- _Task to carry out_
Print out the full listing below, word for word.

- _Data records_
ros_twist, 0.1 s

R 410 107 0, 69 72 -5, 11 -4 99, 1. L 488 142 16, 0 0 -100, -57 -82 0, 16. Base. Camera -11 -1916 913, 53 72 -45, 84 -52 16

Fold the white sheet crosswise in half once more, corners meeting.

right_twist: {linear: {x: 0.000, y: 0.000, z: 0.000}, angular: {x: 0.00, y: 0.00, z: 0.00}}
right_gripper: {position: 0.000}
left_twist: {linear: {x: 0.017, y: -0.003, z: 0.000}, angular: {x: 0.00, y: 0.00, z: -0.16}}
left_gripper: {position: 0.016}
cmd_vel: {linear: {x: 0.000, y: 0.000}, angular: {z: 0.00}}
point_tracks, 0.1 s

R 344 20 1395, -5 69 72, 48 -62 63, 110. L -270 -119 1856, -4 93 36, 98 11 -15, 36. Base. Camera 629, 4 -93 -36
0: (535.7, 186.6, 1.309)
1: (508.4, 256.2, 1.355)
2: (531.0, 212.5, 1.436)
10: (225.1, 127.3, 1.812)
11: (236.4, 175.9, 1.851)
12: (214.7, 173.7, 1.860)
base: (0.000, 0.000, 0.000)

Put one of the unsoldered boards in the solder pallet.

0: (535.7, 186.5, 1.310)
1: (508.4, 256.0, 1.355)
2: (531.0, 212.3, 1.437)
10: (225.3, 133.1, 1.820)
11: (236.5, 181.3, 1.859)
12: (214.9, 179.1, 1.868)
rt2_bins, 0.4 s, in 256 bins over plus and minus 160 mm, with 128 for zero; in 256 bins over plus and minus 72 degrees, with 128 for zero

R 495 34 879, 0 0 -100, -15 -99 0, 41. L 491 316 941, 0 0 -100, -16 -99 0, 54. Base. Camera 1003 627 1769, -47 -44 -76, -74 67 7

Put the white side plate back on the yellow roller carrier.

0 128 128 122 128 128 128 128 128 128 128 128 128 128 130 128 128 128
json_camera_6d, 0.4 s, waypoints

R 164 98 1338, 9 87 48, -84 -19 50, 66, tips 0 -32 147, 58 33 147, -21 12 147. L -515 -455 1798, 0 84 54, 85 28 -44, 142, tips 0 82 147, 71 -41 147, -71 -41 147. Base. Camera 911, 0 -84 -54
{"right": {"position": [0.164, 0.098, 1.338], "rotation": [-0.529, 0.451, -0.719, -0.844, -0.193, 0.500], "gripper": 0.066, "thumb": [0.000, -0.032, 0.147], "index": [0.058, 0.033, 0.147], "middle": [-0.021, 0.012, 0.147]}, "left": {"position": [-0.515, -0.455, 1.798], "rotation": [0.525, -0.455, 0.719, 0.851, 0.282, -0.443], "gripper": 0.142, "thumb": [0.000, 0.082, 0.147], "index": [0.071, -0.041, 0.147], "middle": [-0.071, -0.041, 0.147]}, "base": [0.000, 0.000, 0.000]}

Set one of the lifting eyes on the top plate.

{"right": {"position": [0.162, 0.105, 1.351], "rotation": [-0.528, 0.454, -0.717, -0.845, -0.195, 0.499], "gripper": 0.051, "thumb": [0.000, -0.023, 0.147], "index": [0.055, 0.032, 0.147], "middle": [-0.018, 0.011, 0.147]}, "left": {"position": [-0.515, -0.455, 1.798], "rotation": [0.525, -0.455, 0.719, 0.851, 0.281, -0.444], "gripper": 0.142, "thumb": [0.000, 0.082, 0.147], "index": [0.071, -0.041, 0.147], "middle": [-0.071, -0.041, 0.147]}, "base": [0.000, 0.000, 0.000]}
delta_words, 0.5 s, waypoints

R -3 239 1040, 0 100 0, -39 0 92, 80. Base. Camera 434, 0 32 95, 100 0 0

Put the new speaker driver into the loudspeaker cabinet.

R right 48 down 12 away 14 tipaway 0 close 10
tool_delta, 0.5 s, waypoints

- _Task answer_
ros_twist, 0.1 s

R 410 107 0, 69 72 -5, 11 -4 99, 1. L 488 142 16, 0 0 -100, -57 -82 0, 16. Base. Camera -11 -1916 913, 53 72 -45, 84 -52 16

Fold the white sheet crosswise in half once more, corners meeting.

right_twist: {linear: {x: 0.000, y: 0.000, z: 0.000}, angular: {x: 0.00, y: 0.00, z: 0.00}}
right_gripper: {position: 0.000}
left_twist: {linear: {x: 0.017, y: -0.003, z: 0.000}, angular: {x: 0.00, y: 0.00, z: -0.16}}
left_gripper: {position: 0.016}
cmd_vel: {linear: {x: 0.000, y: 0.000}, angular: {z: 0.00}}
point_tracks, 0.1 s

R 344 20 1395, -5 69 72, 48 -62 63, 110. L -270 -119 1856, -4 93 36, 98 11 -15, 36. Base. Camera 629, 4 -93 -36
0: (535.7, 186.6, 1.309)
1: (508.4, 256.2, 1.355)
2: (531.0, 212.5, 1.436)
10: (225.1, 127.3, 1.812)
11: (236.4, 175.9, 1.851)
12: (214.7, 173.7, 1.860)
base: (0.000, 0.000, 0.000)

Put one of the unsoldered boards in the solder pallet.

0: (535.7, 186.5, 1.310)
1: (508.4, 256.0, 1.355)
2: (531.0, 212.3, 1.437)
10: (225.3, 133.1, 1.820)
11: (236.5, 181.3, 1.859)
12: (214.9, 179.1, 1.868)
rt2_bins, 0.4 s, in 256 bins over plus and minus 160 mm, with 128 for zero; in 256 bins over plus and minus 72 degrees, with 128 for zero

R 495 34 879, 0 0 -100, -15 -99 0, 41. L 491 316 941, 0 0 -100, -16 -99 0, 54. Base. Camera 1003 627 1769, -47 -44 -76, -74 67 7

Put the white side plate back on the yellow roller carrier.

0 128 128 122 128 128 128 128 128 128 128 128 128 128 130 128 128 128
json_camera_6d, 0.4 s, waypoints

R 164 98 1338, 9 87 48, -84 -19 50, 66, tips 0 -32 147, 58 33 147, -21 12 147. L -515 -455 1798, 0 84 54, 85 28 -44, 142, tips 0 82 147, 71 -41 147, -71 -41 147. Base. Camera 911, 0 -84 -54
{"right": {"position": [0.164, 0.098, 1.338], "rotation": [-0.529, 0.451, -0.719, -0.844, -0.193, 0.500], "gripper": 0.066, "thumb": [0.000, -0.032, 0.147], "index": [0.058, 0.033, 0.147], "middle": [-0.021, 0.012, 0.147]}, "left": {"position": [-0.515, -0.455, 1.798], "rotation": [0.525, -0.455, 0.719, 0.851, 0.282, -0.443], "gripper": 0.142, "thumb": [0.000, 0.082, 0.147], "index": [0.071, -0.041, 0.147], "middle": [-0.071, -0.041, 0.147]}, "base": [0.000, 0.000, 0.000]}

Set one of the lifting eyes on the top plate.

{"right": {"position": [0.162, 0.105, 1.351], "rotation": [-0.528, 0.454, -0.717, -0.845, -0.195, 0.499], "gripper": 0.051, "thumb": [0.000, -0.023, 0.147], "index": [0.055, 0.032, 0.147], "middle": [-0.018, 0.011, 0.147]}, "left": {"position": [-0.515, -0.455, 1.798], "rotation": [0.525, -0.455, 0.719, 0.851, 0.281, -0.444], "gripper": 0.142, "thumb": [0.000, 0.082, 0.147], "index": [0.071, -0.041, 0.147], "middle": [-0.071, -0.041, 0.147]}, "base": [0.000, 0.000, 0.000]}
delta_words, 0.5 s, waypoints

R -3 239 1040, 0 100 0, -39 0 92, 80. Base. Camera 434, 0 32 95, 100 0 0

Put the new speaker driver into the loudspeaker cabinet.

R right 48 down 12 away 14 tipaway 0 close 10
tool_delta, 0.5 s, waypoints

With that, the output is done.